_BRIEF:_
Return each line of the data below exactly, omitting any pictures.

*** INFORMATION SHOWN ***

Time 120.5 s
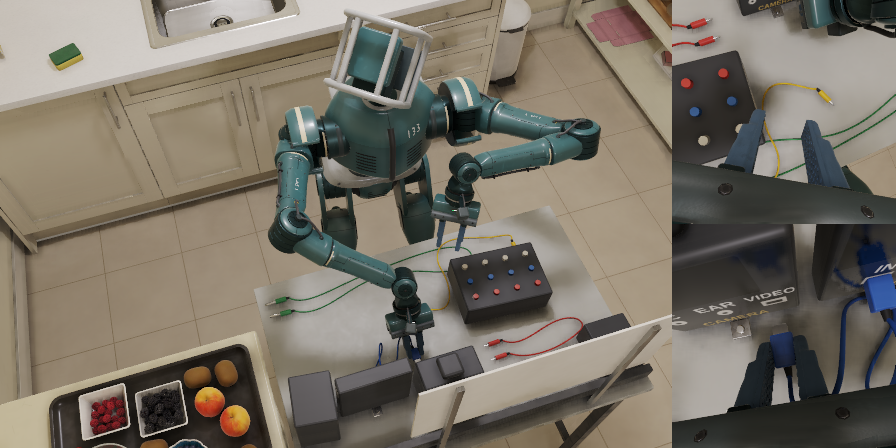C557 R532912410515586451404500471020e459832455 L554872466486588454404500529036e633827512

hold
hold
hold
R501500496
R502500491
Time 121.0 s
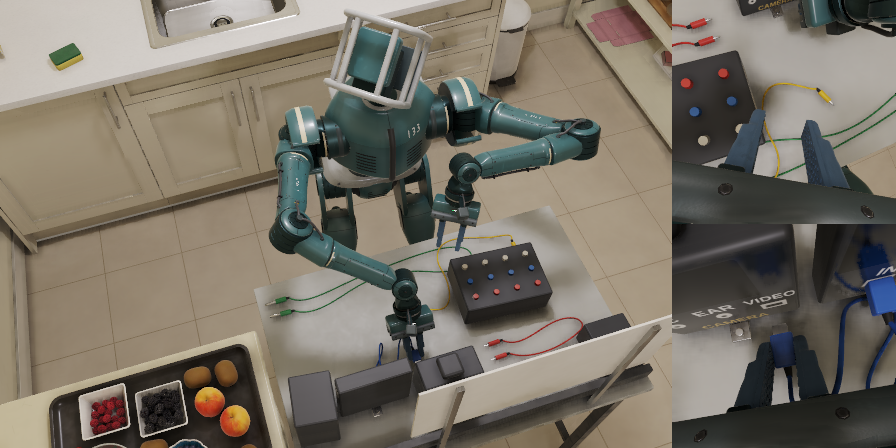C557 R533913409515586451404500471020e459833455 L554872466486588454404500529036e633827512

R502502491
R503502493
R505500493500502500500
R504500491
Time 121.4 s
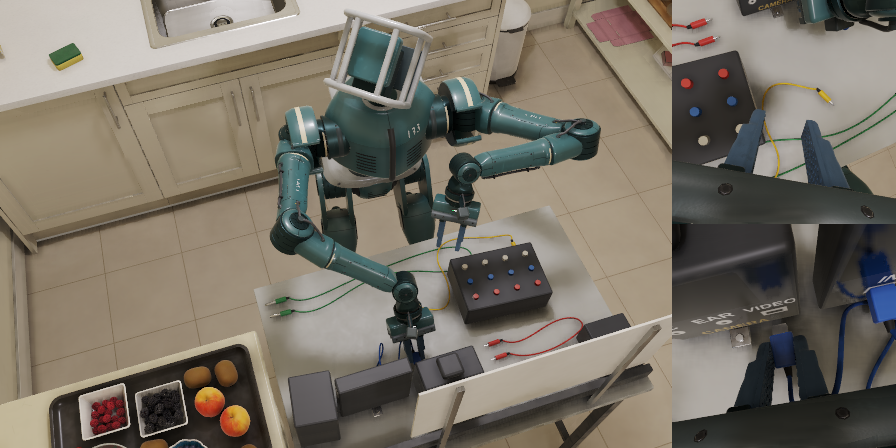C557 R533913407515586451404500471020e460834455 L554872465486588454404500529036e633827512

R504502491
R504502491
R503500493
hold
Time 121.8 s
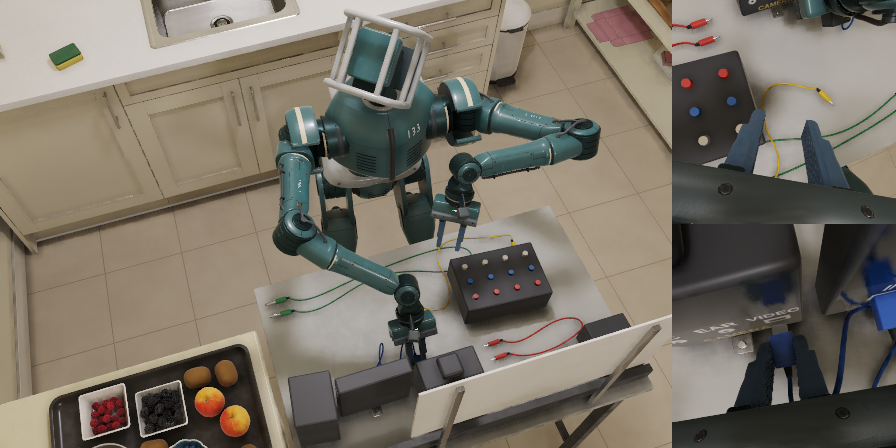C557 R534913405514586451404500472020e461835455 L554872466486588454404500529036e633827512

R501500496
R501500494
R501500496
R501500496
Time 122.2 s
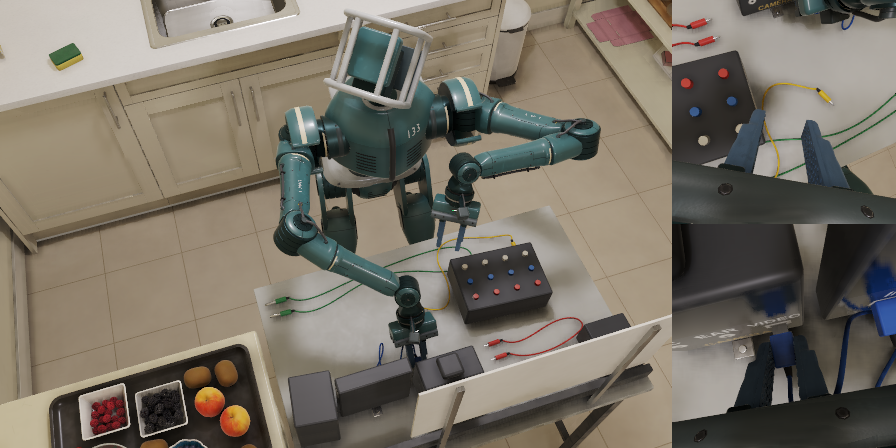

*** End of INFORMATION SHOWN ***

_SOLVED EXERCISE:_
Time 120.5 s
C557 R532912410515586451404500471020e459832455 L554872466486588454404500529036e633827512

hold
hold
hold
R501500496
R502500491
Time 121.0 s
C557 R533913409515586451404500471020e459833455 L554872466486588454404500529036e633827512

R502502491
R503502493
R505500493500502500500
R504500491
Time 121.4 s
C557 R533913407515586451404500471020e460834455 L554872465486588454404500529036e633827512

R504502491
R504502491
R503500493
hold
Time 121.8 s
C557 R534913405514586451404500472020e461835455 L554872466486588454404500529036e633827512

R501500496
R501500494
R501500496
R501500496
Time 122.2 s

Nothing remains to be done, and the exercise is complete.